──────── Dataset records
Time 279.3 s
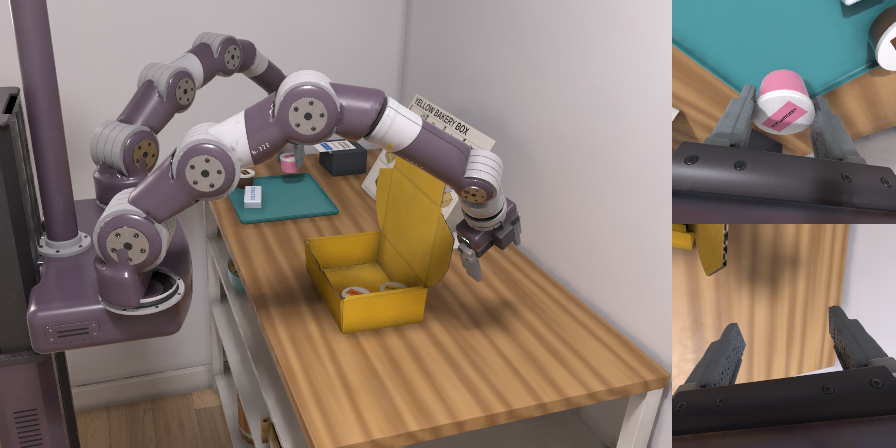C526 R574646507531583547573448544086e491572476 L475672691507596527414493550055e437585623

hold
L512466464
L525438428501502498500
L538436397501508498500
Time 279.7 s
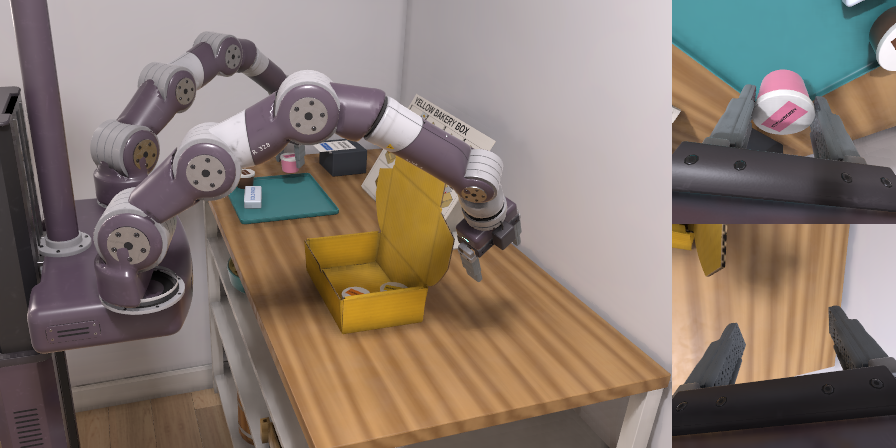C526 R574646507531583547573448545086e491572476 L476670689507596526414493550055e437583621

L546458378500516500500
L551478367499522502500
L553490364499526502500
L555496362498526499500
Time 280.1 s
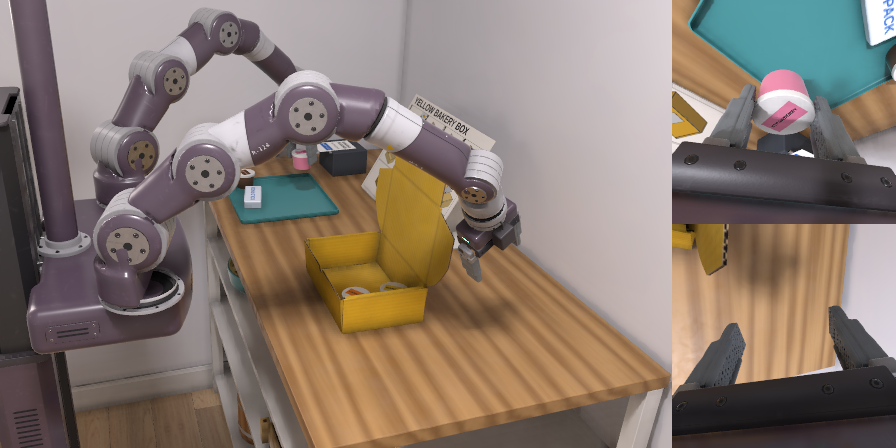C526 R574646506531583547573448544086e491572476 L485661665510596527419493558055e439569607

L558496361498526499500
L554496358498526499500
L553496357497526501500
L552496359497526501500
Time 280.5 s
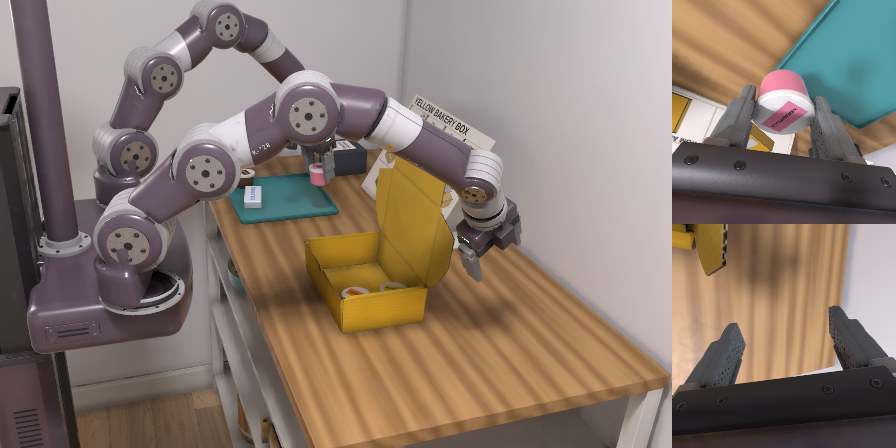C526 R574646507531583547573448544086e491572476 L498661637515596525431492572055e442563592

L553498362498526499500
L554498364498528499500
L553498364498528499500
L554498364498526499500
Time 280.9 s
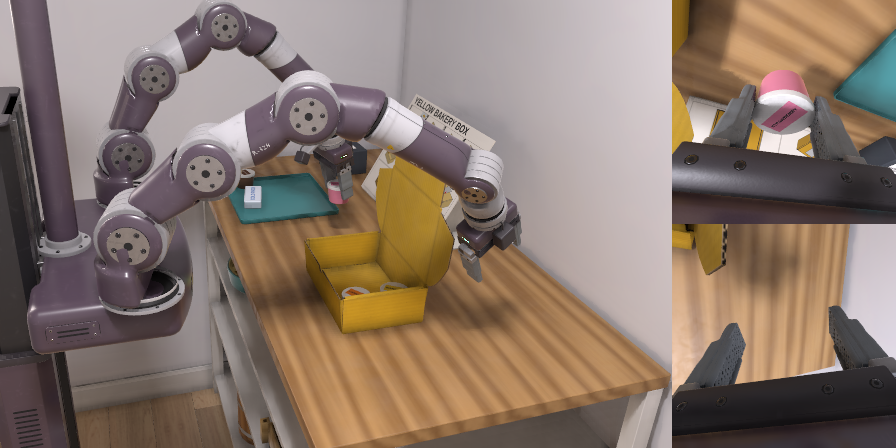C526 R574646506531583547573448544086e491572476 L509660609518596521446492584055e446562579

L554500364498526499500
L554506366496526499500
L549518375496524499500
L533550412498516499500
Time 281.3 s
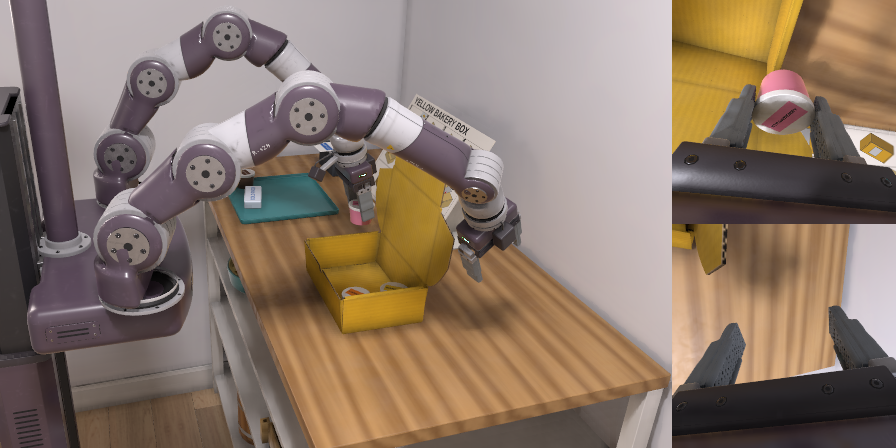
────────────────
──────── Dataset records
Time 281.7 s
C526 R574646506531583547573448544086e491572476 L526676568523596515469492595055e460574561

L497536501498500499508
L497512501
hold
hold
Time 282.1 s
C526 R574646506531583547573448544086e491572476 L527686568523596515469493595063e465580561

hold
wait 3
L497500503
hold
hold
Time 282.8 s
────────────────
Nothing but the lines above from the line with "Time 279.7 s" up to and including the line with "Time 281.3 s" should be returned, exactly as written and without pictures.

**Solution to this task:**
Time 279.7 s
C526 R574646507531583547573448545086e491572476 L476670689507596526414493550055e437583621

L546458378500516500500
L551478367499522502500
L553490364499526502500
L555496362498526499500
Time 280.1 s
C526 R574646506531583547573448544086e491572476 L485661665510596527419493558055e439569607

L558496361498526499500
L554496358498526499500
L553496357497526501500
L552496359497526501500
Time 280.5 s
C526 R574646507531583547573448544086e491572476 L498661637515596525431492572055e442563592

L553498362498526499500
L554498364498528499500
L553498364498528499500
L554498364498526499500
Time 280.9 s
C526 R574646506531583547573448544086e491572476 L509660609518596521446492584055e446562579

L554500364498526499500
L554506366496526499500
L549518375496524499500
L533550412498516499500
Time 281.3 s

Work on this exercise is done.